Proving that $f=\{(x^n,x): x \in \mathbb{R}\}$ is a function for positive odd integers $n$
Question: Prove or disprove that, for any positive odd integer n, $f=\{(x^n,x): x \in \mathbb{R}\}$ is a function.
I believe the set defines a function.
My attempt: Let $n$ be a positive odd integer.
Claim: $f$ defines a function from $\mathbb{R}$ to $\mathbb{R}$.
- Note that if $x \in \mathbb{R}$ then, $x^n \in \mathbb{R}$. Thus $f \subset \mathbb{R^2}$.
- Let $y \in \mathbb{R}$. Then, $(y,y^{1/n}) \in f$. Thus, we have shown the existence of an element $x$, such that $(y,x) \in f$.
- Suppose that for some $y_1,y_2 \in \mathbb{R}$, $(y,y_1^{1/n}),(y,y_2^{1/n}) \in f$. Thus, $y_1^{1/n}=y_2^{1/n}$. Thus $y_1=y_2.$
From 2 and 3, we conclude that $\forall y \in \mathbb{R}, \exists ! x \in \mathbb{R}, (y,x) \in f$. Hence $f$ is a function.

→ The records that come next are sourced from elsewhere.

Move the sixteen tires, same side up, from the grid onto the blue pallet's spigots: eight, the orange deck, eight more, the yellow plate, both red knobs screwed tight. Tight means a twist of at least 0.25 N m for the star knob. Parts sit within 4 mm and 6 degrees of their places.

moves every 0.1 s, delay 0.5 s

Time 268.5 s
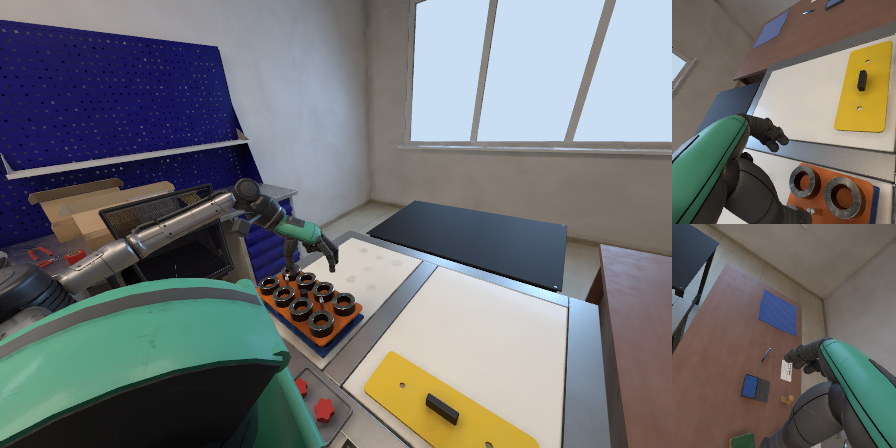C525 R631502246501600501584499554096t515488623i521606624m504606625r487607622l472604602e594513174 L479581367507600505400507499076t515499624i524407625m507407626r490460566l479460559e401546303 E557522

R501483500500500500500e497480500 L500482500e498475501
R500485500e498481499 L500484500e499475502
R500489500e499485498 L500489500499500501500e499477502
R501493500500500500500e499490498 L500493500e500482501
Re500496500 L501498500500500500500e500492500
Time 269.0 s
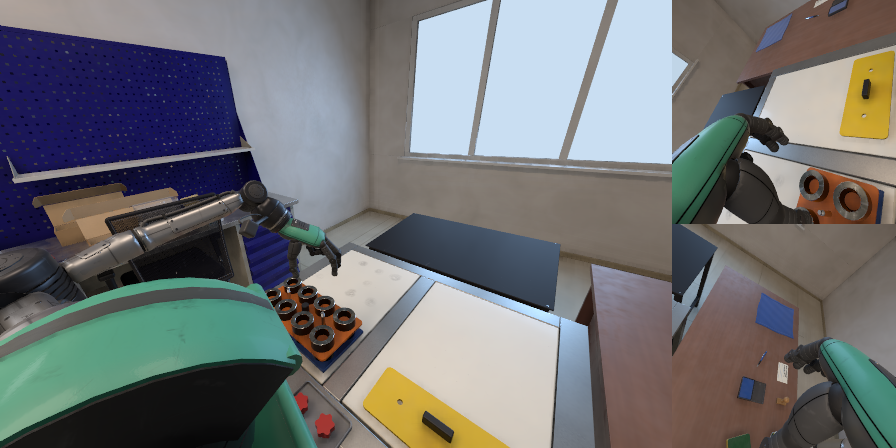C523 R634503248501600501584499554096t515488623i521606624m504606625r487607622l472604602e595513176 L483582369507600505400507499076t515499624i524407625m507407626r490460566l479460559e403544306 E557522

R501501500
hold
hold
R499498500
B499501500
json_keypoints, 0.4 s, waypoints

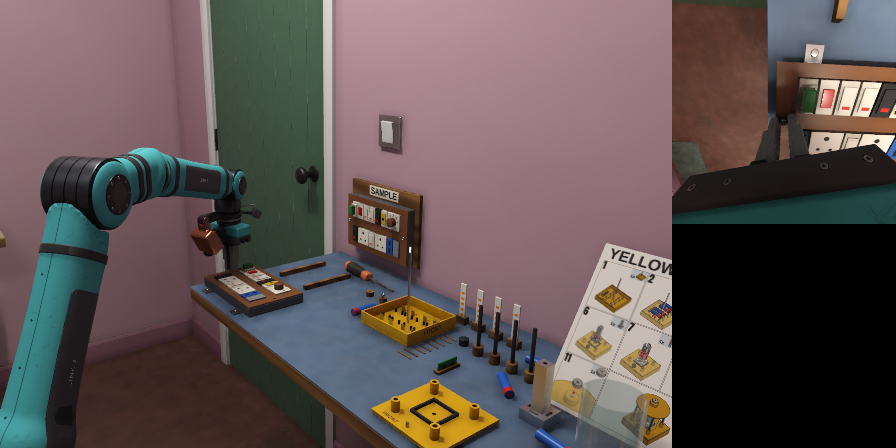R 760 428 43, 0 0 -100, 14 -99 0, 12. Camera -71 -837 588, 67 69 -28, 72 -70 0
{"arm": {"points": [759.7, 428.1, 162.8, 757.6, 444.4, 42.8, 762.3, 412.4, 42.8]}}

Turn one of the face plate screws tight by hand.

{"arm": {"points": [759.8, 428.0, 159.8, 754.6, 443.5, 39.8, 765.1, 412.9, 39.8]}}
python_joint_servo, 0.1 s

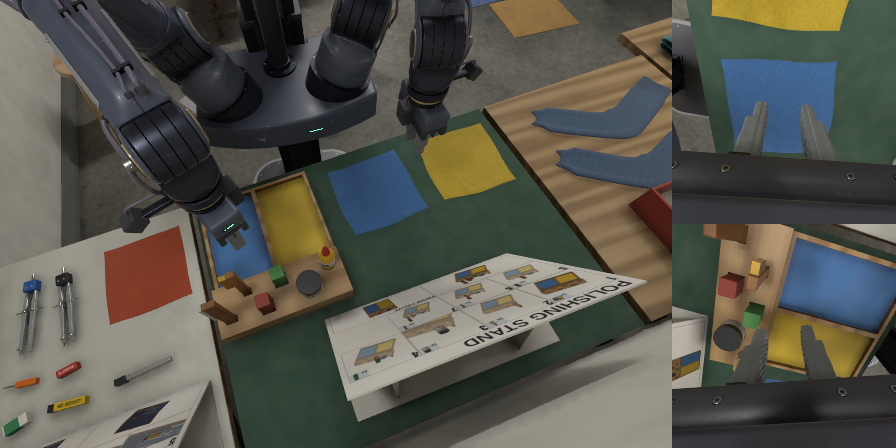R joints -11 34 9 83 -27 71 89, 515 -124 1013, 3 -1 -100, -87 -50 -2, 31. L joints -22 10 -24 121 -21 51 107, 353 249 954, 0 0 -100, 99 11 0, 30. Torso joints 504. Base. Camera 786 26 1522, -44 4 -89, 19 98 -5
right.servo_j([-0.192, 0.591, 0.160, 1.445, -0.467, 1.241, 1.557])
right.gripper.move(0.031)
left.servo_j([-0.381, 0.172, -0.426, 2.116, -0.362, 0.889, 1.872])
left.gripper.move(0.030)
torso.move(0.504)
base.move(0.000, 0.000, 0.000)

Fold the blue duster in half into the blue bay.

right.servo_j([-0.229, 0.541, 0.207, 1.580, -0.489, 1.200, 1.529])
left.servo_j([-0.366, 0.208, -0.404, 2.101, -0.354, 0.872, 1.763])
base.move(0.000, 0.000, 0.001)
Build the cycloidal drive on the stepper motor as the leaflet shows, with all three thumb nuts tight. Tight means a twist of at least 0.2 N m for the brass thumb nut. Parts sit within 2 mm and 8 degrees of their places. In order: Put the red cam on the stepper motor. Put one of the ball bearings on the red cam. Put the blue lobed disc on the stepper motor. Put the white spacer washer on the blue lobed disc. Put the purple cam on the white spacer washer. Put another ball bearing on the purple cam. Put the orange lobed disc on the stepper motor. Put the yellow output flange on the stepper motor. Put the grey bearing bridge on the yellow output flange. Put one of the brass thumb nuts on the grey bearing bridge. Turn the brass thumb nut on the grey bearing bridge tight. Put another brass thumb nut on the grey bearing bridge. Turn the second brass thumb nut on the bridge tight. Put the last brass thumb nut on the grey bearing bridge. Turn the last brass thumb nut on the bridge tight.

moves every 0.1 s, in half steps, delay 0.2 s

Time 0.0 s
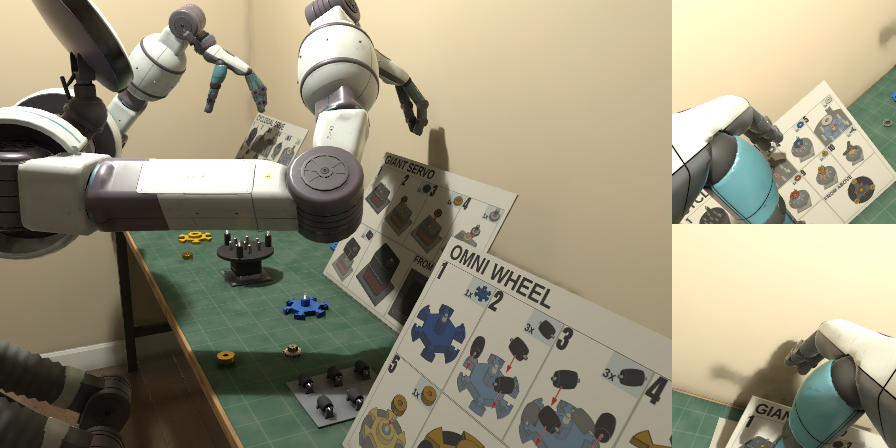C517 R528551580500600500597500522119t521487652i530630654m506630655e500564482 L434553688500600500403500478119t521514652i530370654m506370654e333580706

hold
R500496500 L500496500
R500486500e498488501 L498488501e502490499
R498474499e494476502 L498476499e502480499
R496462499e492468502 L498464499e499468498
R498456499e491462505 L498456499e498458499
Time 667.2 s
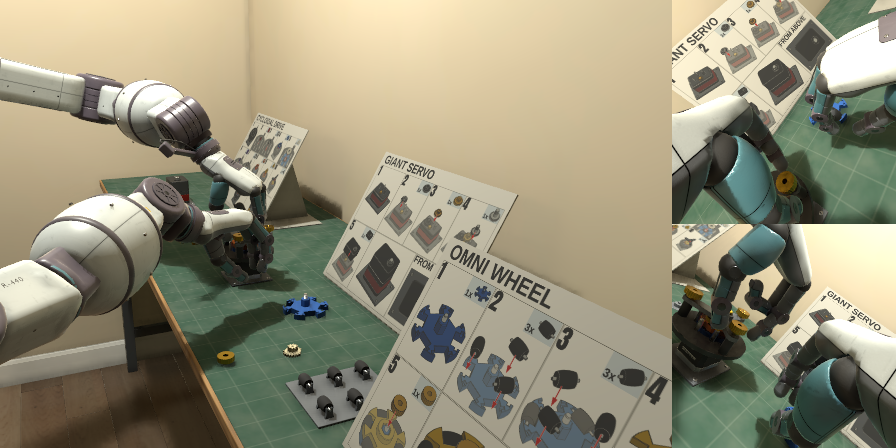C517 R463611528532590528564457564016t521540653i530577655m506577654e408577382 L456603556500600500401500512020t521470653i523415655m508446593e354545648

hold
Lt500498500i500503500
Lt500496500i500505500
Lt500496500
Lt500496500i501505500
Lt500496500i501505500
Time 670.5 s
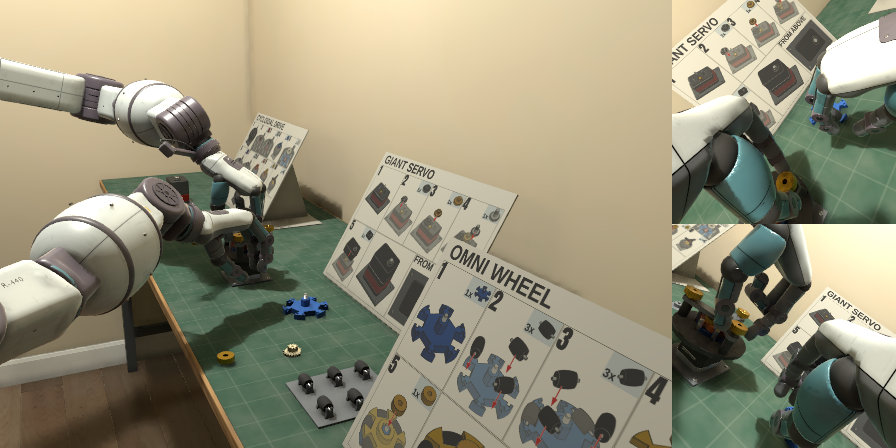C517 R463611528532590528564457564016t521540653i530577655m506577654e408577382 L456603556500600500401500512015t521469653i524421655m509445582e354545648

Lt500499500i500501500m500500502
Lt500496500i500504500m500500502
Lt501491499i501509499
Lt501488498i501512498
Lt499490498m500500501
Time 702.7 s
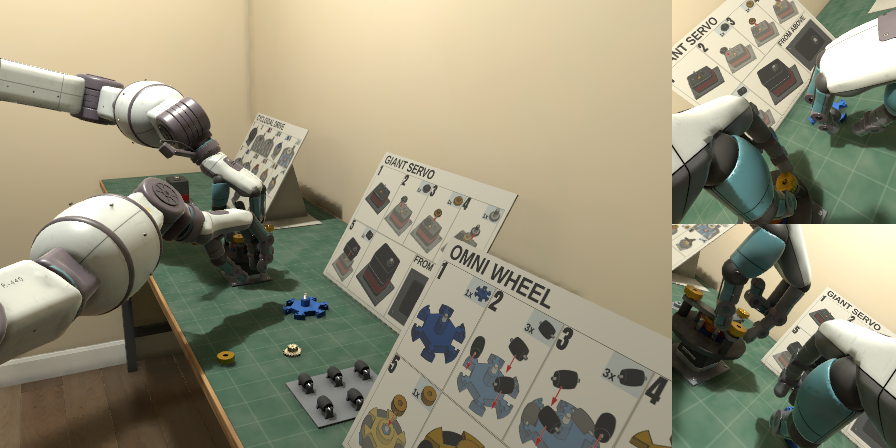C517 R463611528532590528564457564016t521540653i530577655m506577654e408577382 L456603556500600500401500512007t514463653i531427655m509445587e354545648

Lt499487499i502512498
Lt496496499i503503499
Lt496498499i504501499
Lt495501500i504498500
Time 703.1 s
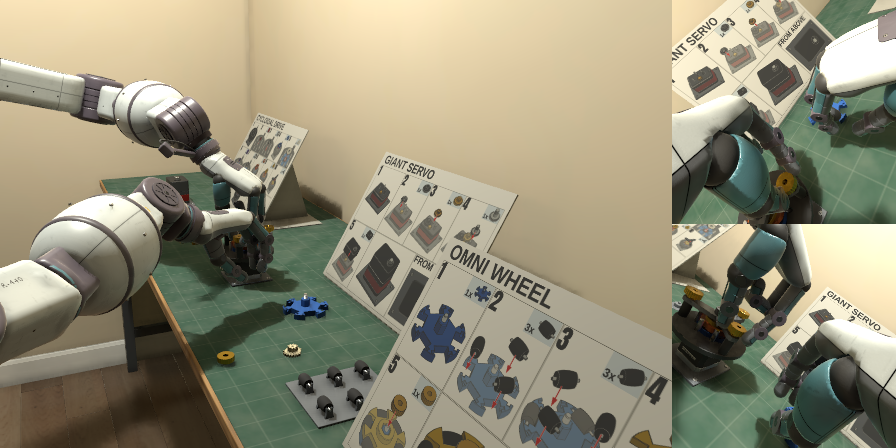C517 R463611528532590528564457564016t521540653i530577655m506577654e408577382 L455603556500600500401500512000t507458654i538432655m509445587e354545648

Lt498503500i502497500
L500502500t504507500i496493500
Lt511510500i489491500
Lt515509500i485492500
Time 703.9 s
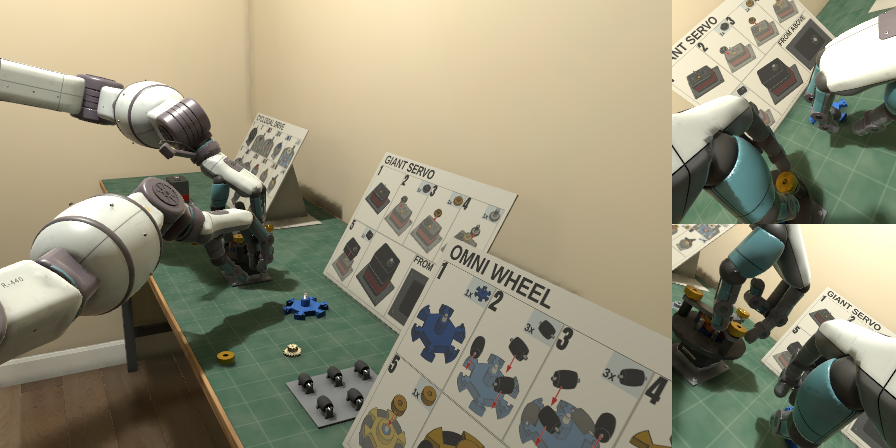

Since $n$ was arbitrary, $f$ is a function for any odd integer $n$.
Could someone tell me if it is correct? Please let me know if there are any points to improve on and if anything is incorrect. Thank you.
Solution 1:
Hint: If $n$ is odd, then $x^n=y^n$ implies $x=y$. Then the assignment $x^n\mapsto x$ is a function.
If $n$ is even, then $x^n=y^n$ implies $x=\pm y$. E.g., if $n=2$, then $4=2^2\mapsto 2$ and $4=(-2)^2\mapsto -2$ which does not yield a function.